The confusion that we are participating in a beta, when we are really involved in a public field test, has led to some pretty awful game releases. One of the more recent controversial releases was with DICE’s Battlefield 4. Many of us who participated in the open beta remember the game having a few glitches, but also being stable for the most part. The game was pretty good with only a few hiccups here and there. In fact, besides for a few hilarious bugs like the elevator launcher, it seemed that the game would have a great release and players would generally be happy.
Oh, how we were wrong!
The official launch of the game became a festering swamp pit of problems including:
- desktop crashes
- console freezes
- sound loop crashes
- server crashes
- random disconnects
- character wipes
- my personal favorite, falling through the map
And that is only a few of the bugs for the multiplayer portion of the game, let alone the single player, which had its own game-breaking glitches that made it impossible to complete.
How did this happen?
There are really two primary reasons why this scenario happened and left gamers all over the world asking for refunds.
Of course, the first most obvious reason, and the focus of these articles, is the public beta. As you may recall, we were only given one map to play on during the test. Why? Because Siege of Shanghai is the perfect map to test server stability.
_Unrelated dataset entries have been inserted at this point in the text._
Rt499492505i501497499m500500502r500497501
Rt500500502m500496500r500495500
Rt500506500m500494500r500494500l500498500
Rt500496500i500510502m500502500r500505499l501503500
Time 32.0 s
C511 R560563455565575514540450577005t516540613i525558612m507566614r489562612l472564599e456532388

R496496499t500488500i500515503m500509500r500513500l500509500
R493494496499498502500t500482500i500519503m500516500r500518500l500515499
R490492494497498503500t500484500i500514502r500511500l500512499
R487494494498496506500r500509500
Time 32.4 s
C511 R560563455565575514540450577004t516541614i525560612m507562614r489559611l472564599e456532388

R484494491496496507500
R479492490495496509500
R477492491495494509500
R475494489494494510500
It’s big, has room for the 64 player matches, and has one of the bigger, game changing “levolution” events.
However, due to reason number two, which we will discuss later, the dev team could only focus on this one map to see what fixes would be included in a day one patch. Remember, the game had already been sent to manufacturing at this point, so any changes that needed to be made would have to come by a mandatory, release day update.
This constriction left DICE between a rock and a boulder. Sure, the servers were holding up now, but what about the millions of others who would be playing on different maps? How would the servers hold up to the various game modes?
Unfortunately, one of the realities of game development is that the team just doesn’t know how well the product will hold up until it is in the hands of the consumers. They could spend hundreds, even thousands, of man-hours testing server stability in their studio, but a few hundred people playing on the server versus a few million is a whole other ball game. Given that the team was only allowed to field test one map, it is no wonder that the game shipped with so many problems.
Why was the game shipped in what seems like an unfinished state?
Two words: The Publisher.
Click Here for part 4, The Controversy of Publishers and do studios need them?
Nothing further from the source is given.